Тура легонько подтолкнул его в бок:
— Не отвлекайся, давай в управление.
Голубоватый свет фонарей едва прорывался сквозь деревья. Окна тоже были скрыты деревьями. В Мубеке, как и во всех южных городах, с заходом солнца темнело стремительно и неотвратимо. На Великой Транспортной развязке, созданной для мощного городского и транзитного потока машин, им встретилось только три-четыре автомобиля. Силач резко повернул направо и помчался через боковые улицы к управлению. Тура сказал:
— Сейчас поднимусь к генералу и сделаю официальное заявление. У него не будет выхода, пусть принимает решение.
Силач усмехнулся:
— Как сказал тебе Иноят-ходжа, всегда существуют два выхода.
— Я это знаю, — согласился Тура, — но если мне удастся застать в управлении Нарижняка, то я постараюсь сделать так, чтоб у Эргашева остался один выход.
У освещенного подъезда толпились люди, на стоянке было припарковано несколько оперативных машин. Тура выскочил из Автомотрисы и предупредил:
— Если меня через полчаса не будет, езжайте в Дарвазу сами, решайте по обстановке.
Силач спросил:
— Ты хорошо все продумал? Может быть, визит этот к начальству вовсе не обязательный?
— Обязательный! — уверенно сказал Тура. — Иначе нас завтра самих посадят как уголовников.
— Ну, давай! Ни пуха… — напутствовал Силач, и Тура побежал вверх по ступенькам лестницы.
В вестибюле была необычная для такого позднего времени суматоха, толчея, какое-то необъяснимое возбуждение. Люди носились во все стороны, и только хромой Халяф стоял неподвижно, как глиняный столб в пустыне. Тура подошел к нему, похлопал его по плечу, спросил:
— Как ты, жив?
Халяф медленно перевел на него глаза, будто видел его впервые, и медленно сказал:
— К сожалению, я еще жив, хотя, по-моему, это не имеет смысла.

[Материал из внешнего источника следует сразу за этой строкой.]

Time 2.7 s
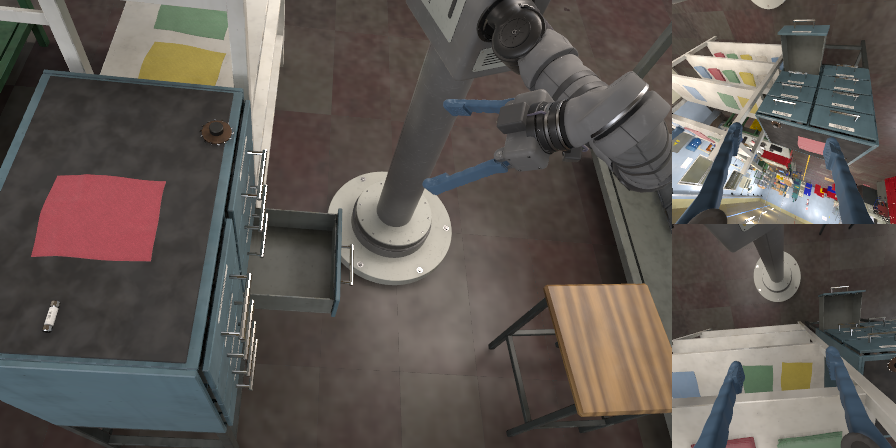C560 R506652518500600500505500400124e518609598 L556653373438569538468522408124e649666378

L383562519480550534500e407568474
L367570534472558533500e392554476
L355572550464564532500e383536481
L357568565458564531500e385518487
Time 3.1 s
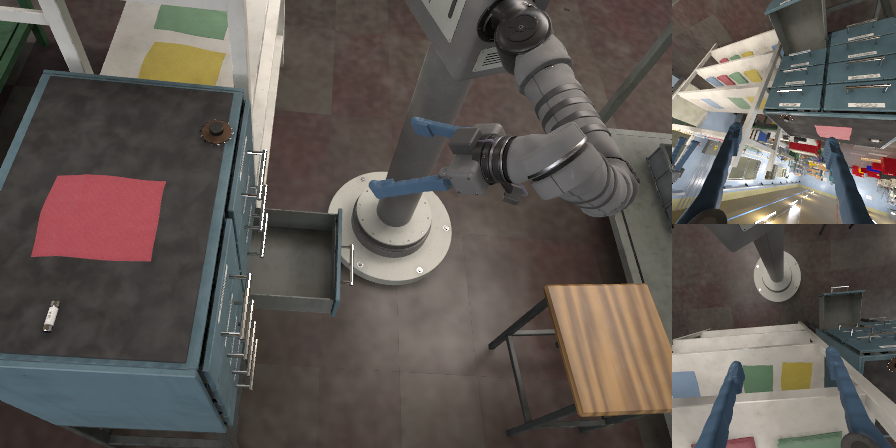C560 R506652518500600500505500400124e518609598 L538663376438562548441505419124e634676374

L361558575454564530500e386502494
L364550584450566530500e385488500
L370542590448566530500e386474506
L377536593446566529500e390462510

Он смотрел куда-то мимо Туры, поверх его головы, будто там, за спиной его, в глубине зеленого аквариума видел нечто такое, о чем было страшно думать и совсем невозможно рассказать.
Тура обратил внимание, что несколько человек стоят около аквариума, ожесточенно жестикулируя. Он подошел ближе и в испуге отшатнулся — тропические рыбы всплыли к поверхности воды вверх животами, их плавники и хвосты висели грязными сморщенными тряпочками. Последняя, мучительно дыша, билась около толстого стекла. На поверхности воды плавали коричнево-черные комья какой-то кожуры.
— Что это? — спросил пораженный Тура Халяфа.
— Это кокнар. Наркотик. Слышал о таком? — сказал с болью и страданием Халяф.
— Кокнар? Как он туда попал? — удивился Тура.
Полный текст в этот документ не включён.